GitLab Dependency Scanning ADR 001: SBOM Vulnerability Scanner and Package Metadata Database
Context
GitLab’s dependency scanning required a fundamental architectural shift to enable scanning workflows beyond traditional CI pipelines. The legacy Gemnasium analyzer, while effective for CI-based scanning, created significant limitations for emerging security requirements:
Event-Driven Scanning Requirements: New security workflows like Continuous Vulnerability Scanning needed to react to external events (security advisory disclosures) rather than user-initiated CI pipeline runs. The Gemnasium analyzer’s CI-centric design couldn’t support this reactive scanning model.
Universal Deployment Constraints: GitLab needed scanning capabilities that worked immediately across all deployment types (SaaS, self-managed, dedicated, air-gapped) without requiring additional infrastructure that might not be available in all environments.
Decomposed Analysis Requirements: New security workflows required separating dependency detection from security analysis. The Gemnasium analyzer’s atomic approach tightly coupled dependency discovery with vulnerability detection, making it impossible to reuse security analysis logic across different contexts or integrate with external dependency detection tools.
Two critical architectural decisions needed to be made:
- Scanning Engine Architecture: How to implement a vulnerability scanner that separates dependency detection from security analysis, enabling reuse across different dependency discovery mechanisms and scanning contexts
- Vulnerability Data Access: How to provide the scanner with comprehensive, up-to-date vulnerability advisory data across all GitLab deployment types, including offline environments
Decision
We implemented the GitLab SBOM Vulnerability Scanner as a Rails-integrated component with access to locally synchronized Package Metadata Database (PMDB) data for vulnerability advisory information.
GitLab SBOM Vulnerability Scanner
Decomposed Analysis Architecture
The scanner operates as a stateless Rails service that implements decomposed dependency analysis:
Separation of Concerns: Our new architecture separates dependency detection (what components exist) from security analysis (which components have vulnerabilities). This enables different contexts to discover dependencies through various mechanisms while sharing identical vulnerability analysis logic through the scanner.
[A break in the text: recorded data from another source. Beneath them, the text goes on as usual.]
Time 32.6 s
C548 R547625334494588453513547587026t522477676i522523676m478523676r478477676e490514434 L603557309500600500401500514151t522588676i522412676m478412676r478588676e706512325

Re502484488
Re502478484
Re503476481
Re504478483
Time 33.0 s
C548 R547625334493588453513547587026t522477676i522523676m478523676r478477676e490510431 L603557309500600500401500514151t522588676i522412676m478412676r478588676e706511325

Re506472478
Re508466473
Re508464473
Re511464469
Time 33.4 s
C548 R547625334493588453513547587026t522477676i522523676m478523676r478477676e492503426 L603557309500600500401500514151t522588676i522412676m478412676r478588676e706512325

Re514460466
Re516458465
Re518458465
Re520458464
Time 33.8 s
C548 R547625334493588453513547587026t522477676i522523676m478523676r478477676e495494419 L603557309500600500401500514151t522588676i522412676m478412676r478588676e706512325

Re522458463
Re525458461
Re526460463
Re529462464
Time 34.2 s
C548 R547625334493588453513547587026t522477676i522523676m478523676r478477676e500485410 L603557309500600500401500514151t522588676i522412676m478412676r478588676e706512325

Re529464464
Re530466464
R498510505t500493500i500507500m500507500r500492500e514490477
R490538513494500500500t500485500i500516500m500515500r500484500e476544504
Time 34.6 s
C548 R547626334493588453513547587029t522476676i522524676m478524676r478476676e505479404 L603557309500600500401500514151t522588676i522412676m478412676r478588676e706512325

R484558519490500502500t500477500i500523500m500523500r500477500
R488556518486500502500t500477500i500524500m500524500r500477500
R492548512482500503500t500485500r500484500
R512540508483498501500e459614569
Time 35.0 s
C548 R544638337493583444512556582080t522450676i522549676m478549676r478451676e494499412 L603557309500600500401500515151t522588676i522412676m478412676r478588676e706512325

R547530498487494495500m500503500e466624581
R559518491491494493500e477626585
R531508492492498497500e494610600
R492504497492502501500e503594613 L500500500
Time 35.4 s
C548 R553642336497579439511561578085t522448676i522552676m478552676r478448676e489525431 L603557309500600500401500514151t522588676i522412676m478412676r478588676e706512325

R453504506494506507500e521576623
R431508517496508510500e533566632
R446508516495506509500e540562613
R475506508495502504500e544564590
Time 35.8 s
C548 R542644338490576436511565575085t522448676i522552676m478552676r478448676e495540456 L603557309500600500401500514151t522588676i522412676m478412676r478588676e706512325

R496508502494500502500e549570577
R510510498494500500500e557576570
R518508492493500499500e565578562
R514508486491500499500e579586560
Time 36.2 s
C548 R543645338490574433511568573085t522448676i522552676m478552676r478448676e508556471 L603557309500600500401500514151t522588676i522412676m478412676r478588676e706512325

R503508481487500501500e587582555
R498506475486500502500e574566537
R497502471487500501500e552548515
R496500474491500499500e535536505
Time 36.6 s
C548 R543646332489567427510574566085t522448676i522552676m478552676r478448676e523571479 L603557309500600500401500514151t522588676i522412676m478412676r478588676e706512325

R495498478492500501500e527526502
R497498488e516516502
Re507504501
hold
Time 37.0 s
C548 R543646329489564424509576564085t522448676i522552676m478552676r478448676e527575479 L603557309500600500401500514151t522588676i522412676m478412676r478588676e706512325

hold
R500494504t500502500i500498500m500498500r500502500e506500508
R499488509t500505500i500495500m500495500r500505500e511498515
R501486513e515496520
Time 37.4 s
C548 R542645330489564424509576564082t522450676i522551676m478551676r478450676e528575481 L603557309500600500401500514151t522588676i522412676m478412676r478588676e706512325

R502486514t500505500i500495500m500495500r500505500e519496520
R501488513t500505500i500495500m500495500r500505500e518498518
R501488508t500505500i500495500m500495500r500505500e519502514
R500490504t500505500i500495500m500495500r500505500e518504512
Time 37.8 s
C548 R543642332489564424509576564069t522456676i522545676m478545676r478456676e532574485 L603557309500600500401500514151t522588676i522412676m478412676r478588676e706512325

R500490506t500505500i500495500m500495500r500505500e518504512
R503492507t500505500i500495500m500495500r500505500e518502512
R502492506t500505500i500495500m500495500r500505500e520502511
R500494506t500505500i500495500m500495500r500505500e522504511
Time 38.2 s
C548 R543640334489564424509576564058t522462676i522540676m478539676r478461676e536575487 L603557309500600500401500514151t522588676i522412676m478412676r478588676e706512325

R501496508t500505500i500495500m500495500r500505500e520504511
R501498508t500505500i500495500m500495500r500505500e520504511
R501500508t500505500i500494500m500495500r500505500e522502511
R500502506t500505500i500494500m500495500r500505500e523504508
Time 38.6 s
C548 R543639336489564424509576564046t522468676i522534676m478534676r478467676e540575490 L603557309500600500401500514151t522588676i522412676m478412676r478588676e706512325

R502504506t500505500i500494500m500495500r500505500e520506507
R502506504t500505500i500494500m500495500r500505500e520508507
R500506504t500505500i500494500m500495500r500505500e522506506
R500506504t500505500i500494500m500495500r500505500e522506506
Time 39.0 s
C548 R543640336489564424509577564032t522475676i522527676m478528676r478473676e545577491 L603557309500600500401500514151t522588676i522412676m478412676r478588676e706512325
Component-Based Processing: Accepts standardized software component lists in SBOM format rather than raw dependency manifests, providing a clean integration point between dependency discovery and security analysis phases.
Stateless Operation: Performs pure vulnerability detection without maintaining state or prescribing result processing, allowing each scanning context to handle findings according to its specific requirements.
Semantic Version Processing
To perform the security analysis, the scanner must handle version matching across different package ecosystems. The legacy Gemnasium analyzer uses native subcommands, however this aproach is not suitable in the context of the GitLab rails application.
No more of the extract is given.